In the final year at the new Cuckoo Hall Lane School, I somehow learned that one of the girls liked me - probably from one of her friends, which I believe was normal way such information was relayed. She was Maureen Greenway, a nice-enough lass, but who was rather small, wore white rimmed NHS glasses, and had a sort of unstylish pudding basin haircut. I remember that we did talk, but I explained that I was trying to get to know another girl at the school, Joyce Hearndene, so thanked her for her interest in me, which I was sadly unable to reciprocate. In reality I was madly in love with Joyce, and although I did attend one of her birthday parties, she chose another boy in preference to me. Perhaps her decision was influenced by the fact that, like a dope, I initially went to her party one week too early.
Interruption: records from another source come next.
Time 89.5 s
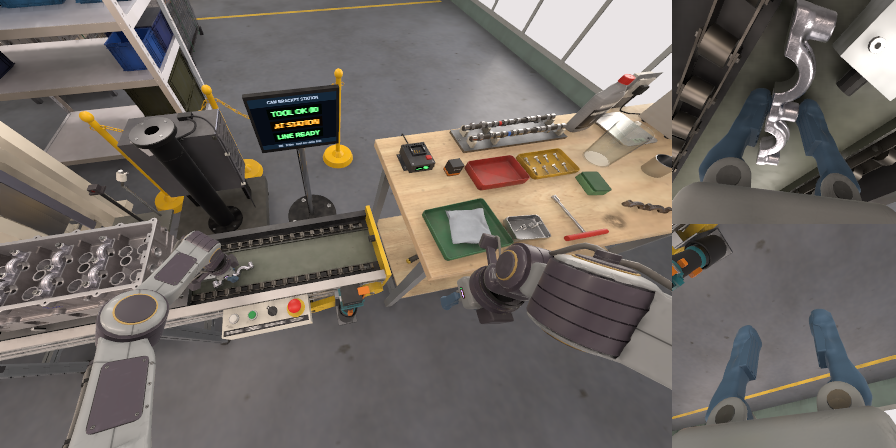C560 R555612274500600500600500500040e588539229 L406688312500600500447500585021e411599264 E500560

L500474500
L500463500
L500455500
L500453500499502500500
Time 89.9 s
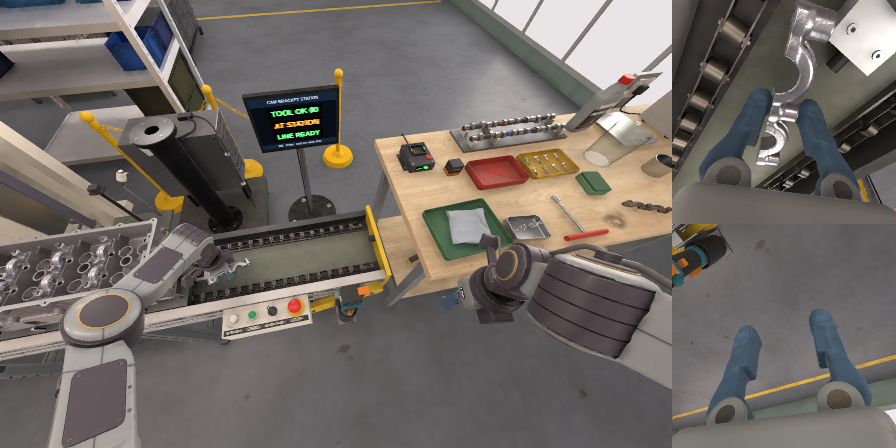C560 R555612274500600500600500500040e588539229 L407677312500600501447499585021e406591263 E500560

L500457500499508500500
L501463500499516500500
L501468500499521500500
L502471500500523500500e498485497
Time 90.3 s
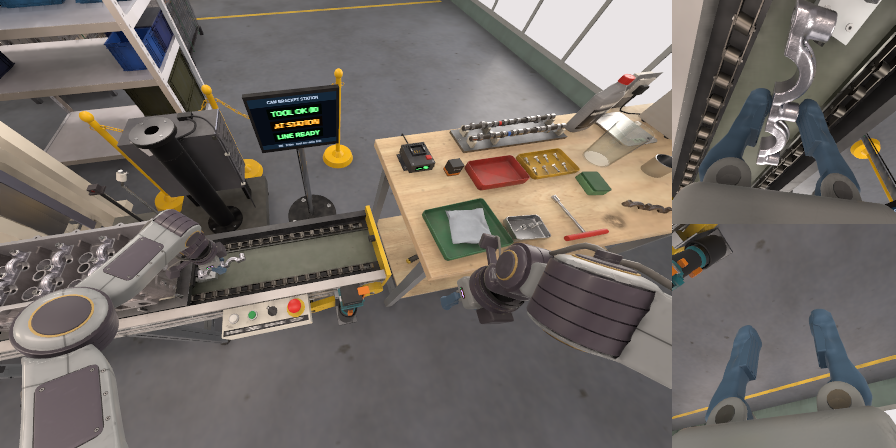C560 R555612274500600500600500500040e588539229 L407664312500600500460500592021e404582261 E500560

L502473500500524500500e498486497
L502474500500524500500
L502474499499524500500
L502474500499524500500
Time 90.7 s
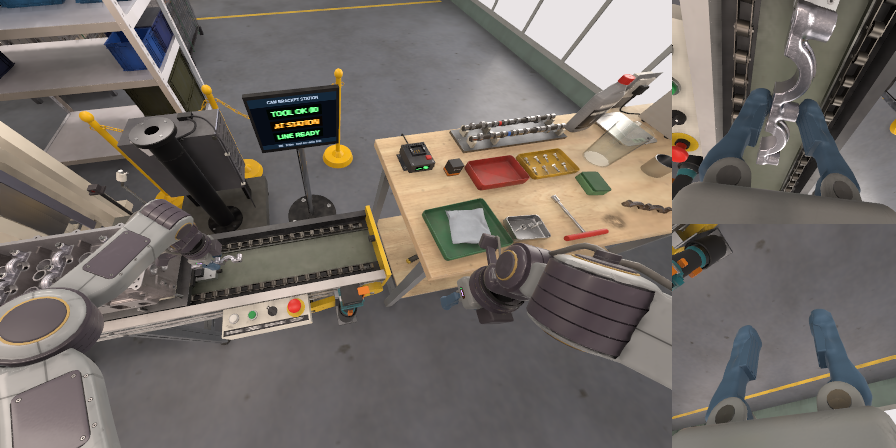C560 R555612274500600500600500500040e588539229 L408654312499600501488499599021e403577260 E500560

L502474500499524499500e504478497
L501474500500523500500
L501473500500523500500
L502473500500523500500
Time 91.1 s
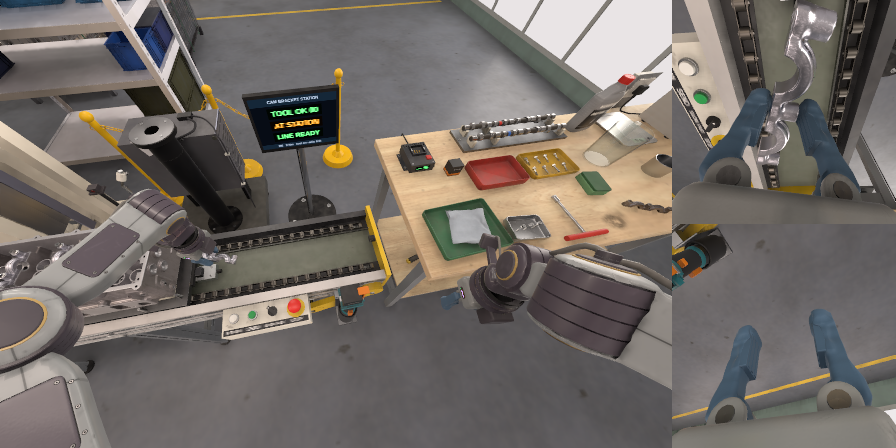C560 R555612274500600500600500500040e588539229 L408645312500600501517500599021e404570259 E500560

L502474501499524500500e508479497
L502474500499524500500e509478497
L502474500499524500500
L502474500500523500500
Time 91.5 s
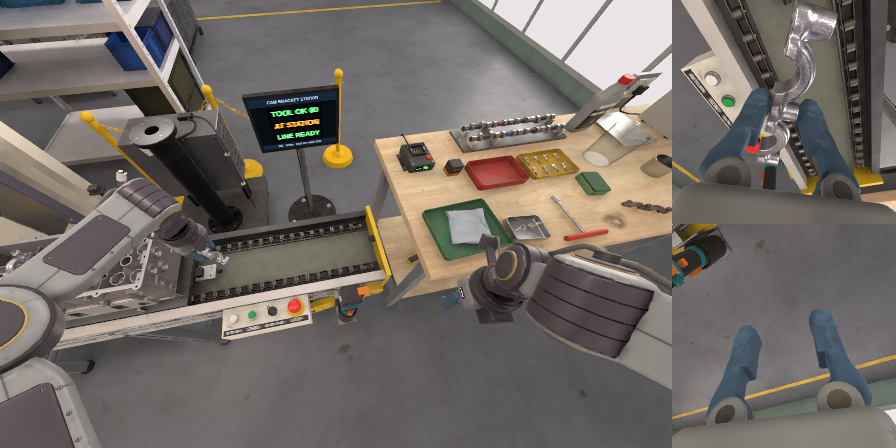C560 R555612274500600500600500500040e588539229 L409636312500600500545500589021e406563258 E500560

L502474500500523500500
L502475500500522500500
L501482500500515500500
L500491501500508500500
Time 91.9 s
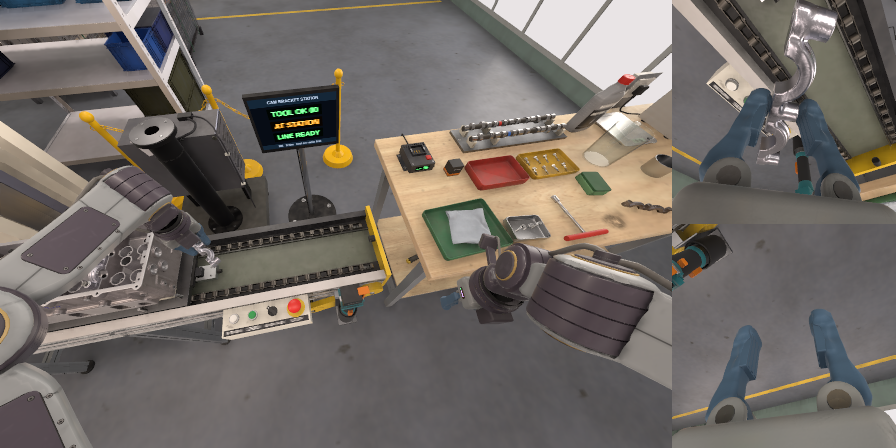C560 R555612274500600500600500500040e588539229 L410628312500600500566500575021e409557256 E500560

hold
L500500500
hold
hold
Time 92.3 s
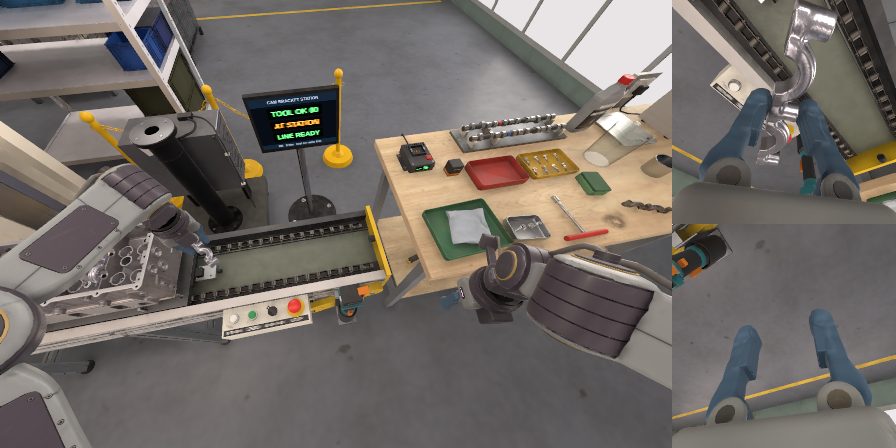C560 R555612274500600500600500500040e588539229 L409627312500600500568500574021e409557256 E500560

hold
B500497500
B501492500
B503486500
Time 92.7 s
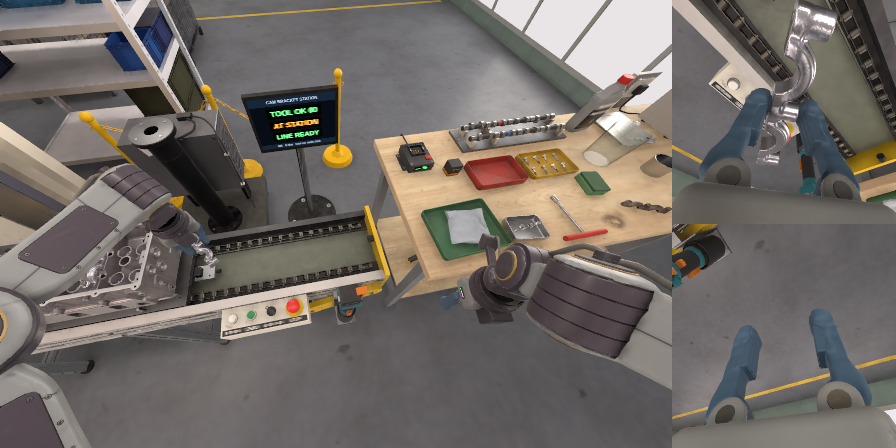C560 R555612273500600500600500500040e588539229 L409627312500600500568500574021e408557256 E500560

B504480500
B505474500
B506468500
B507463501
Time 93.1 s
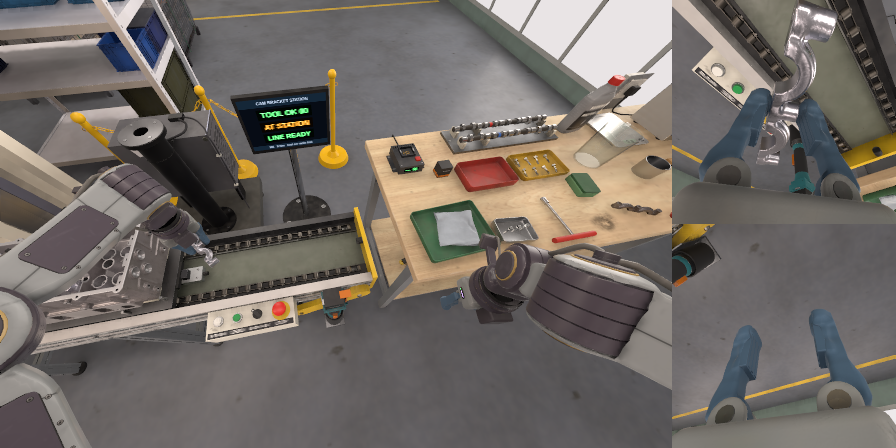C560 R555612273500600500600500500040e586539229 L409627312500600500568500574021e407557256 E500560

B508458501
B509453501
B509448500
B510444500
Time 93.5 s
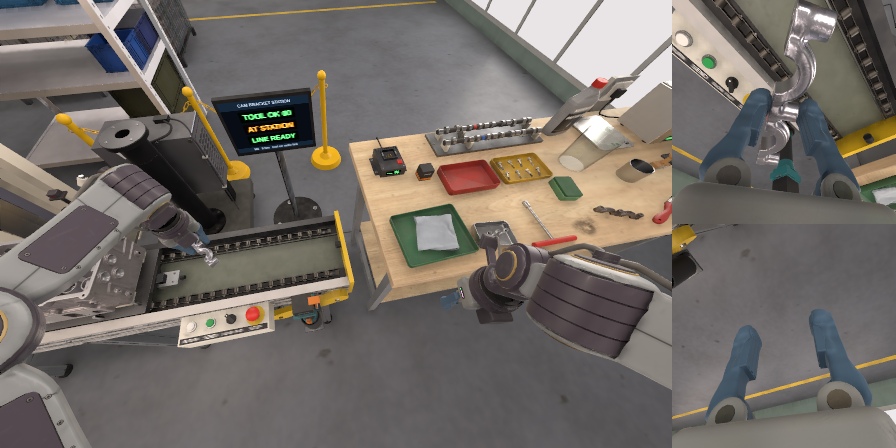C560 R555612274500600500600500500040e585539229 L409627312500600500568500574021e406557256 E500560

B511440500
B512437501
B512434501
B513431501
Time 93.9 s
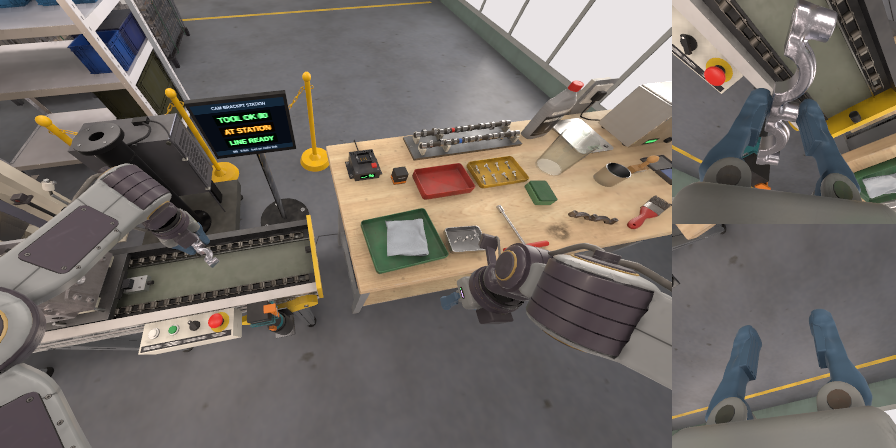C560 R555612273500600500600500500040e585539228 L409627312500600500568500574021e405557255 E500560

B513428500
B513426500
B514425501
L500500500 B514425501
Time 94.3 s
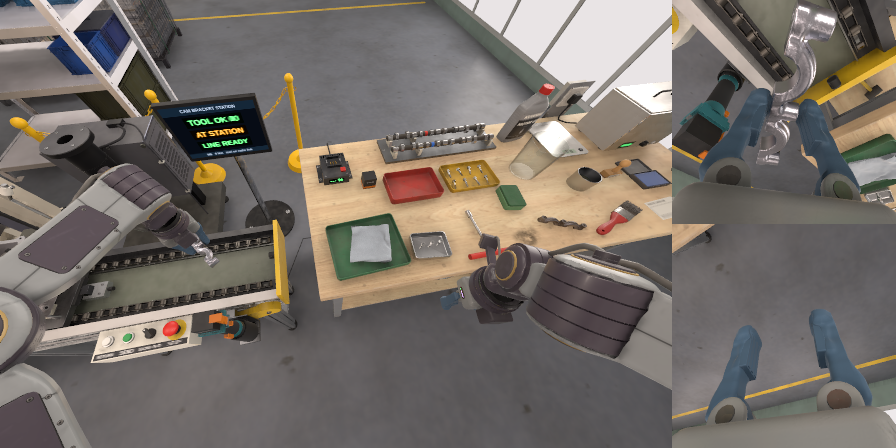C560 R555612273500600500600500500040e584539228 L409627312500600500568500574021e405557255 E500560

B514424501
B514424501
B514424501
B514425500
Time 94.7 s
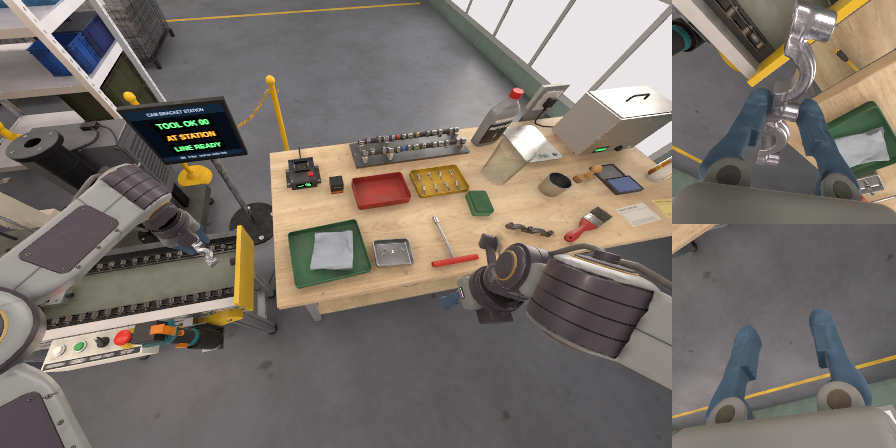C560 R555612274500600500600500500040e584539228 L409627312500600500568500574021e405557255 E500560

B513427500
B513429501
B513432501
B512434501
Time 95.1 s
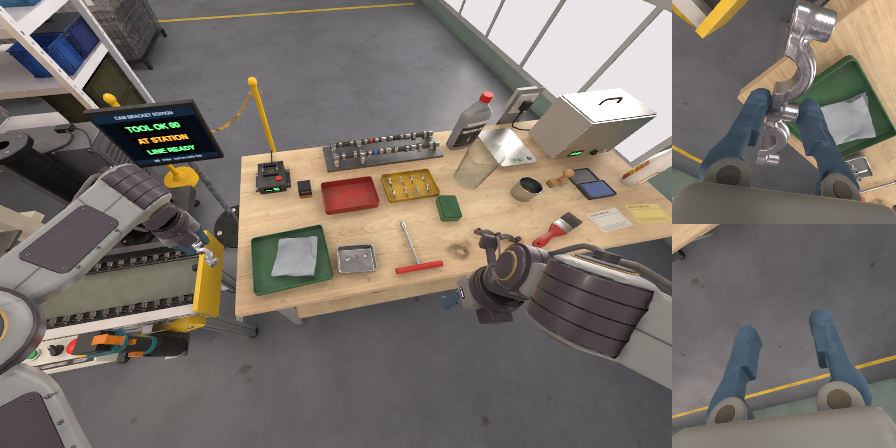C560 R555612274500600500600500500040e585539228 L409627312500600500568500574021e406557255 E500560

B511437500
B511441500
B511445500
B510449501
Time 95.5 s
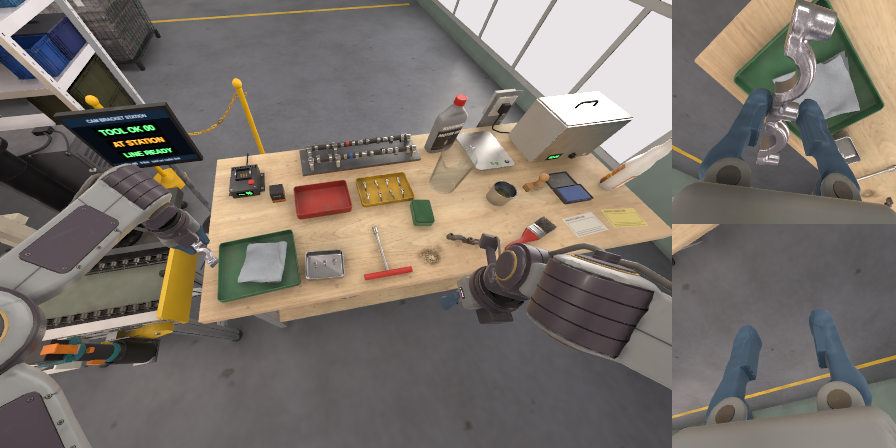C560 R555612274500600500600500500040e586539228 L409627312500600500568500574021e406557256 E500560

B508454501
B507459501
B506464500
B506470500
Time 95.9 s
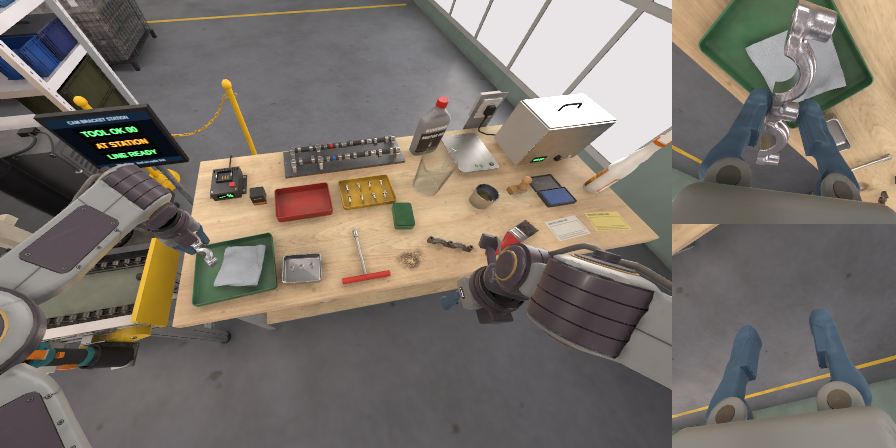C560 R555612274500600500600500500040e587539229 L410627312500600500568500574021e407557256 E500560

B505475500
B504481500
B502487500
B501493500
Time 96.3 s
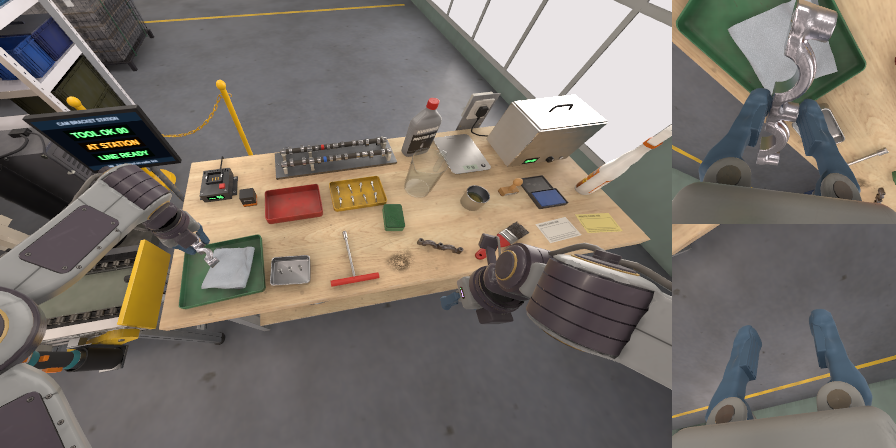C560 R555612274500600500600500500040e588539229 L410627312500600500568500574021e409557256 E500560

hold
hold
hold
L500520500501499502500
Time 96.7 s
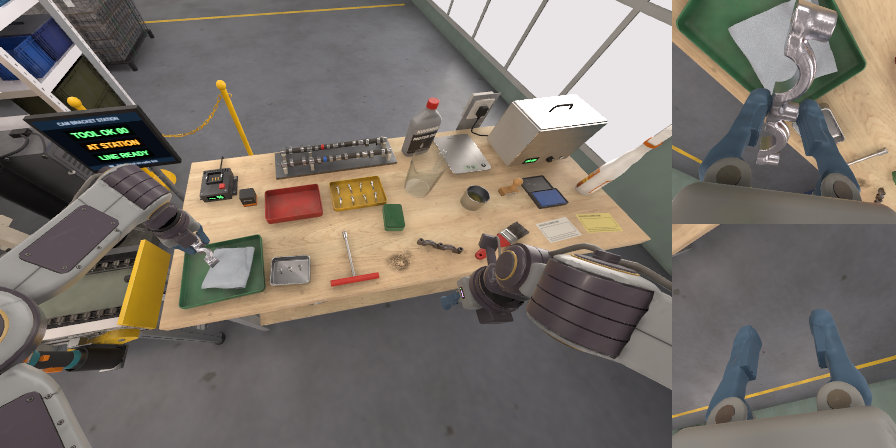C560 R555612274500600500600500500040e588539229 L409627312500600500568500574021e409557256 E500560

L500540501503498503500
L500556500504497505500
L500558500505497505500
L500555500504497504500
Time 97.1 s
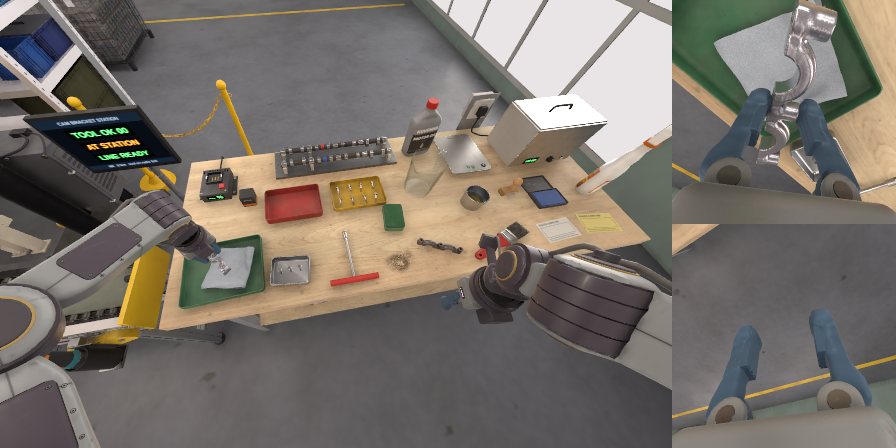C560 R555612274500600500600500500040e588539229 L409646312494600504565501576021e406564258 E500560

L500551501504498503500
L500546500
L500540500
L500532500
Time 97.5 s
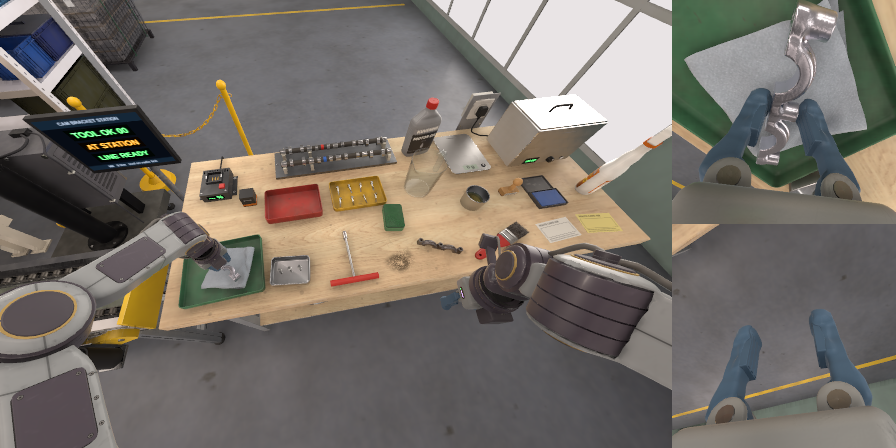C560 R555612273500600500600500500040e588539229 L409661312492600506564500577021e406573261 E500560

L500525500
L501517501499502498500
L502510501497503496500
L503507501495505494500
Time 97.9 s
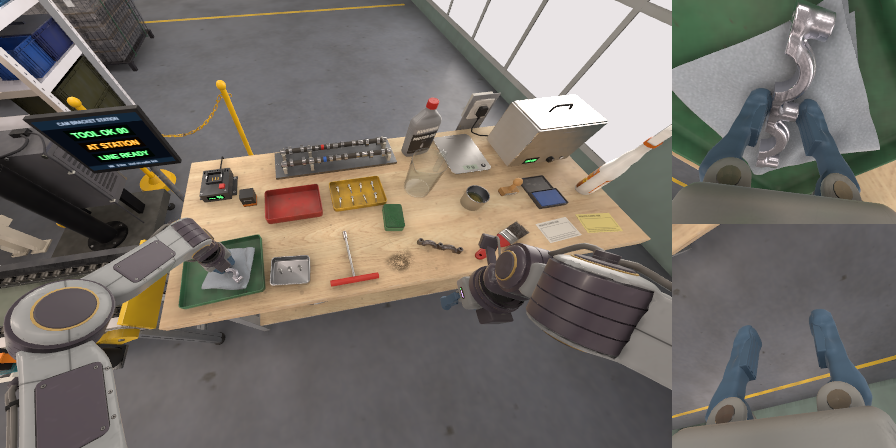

Somehow, on the way there and back from her home in Warren Close on that day, I lost the rather pretty pearl necklace that I had bought for her. On the correct day, when I frantically realised that the pearls were missing, my mother found an old necklace of my grandmother's that I could give her instead. Although I was placated, the bright mauve glass of this offering was really unsuitable for an eleven-year-old girl and by offering it I did nothing to improve my chances with her. I remained besotted with Joyce for some years, although to no avail whatsoever. Even when she also came to Latymer school a year after me, she ignored me and any attempts at conversation. The sting in the tail of this sad story is that some years later, when I was living in Ponders End, I would sometimes go back to the Cuckoo Hall Lane estate to attend film nights that were run in a hall there. On one of these evenings, I spotted this gorgeous long-haired blonde beauty at the show, and when I moved to get a closer view, saw that she had that attractive slightly odd look to her eyes, rather like Marilyn Monroe. I asked some one if he knew the name of the lovely girl, and he replied - Oh! That's Maureen Greenway! I didn't think there was any point in making myself known to her!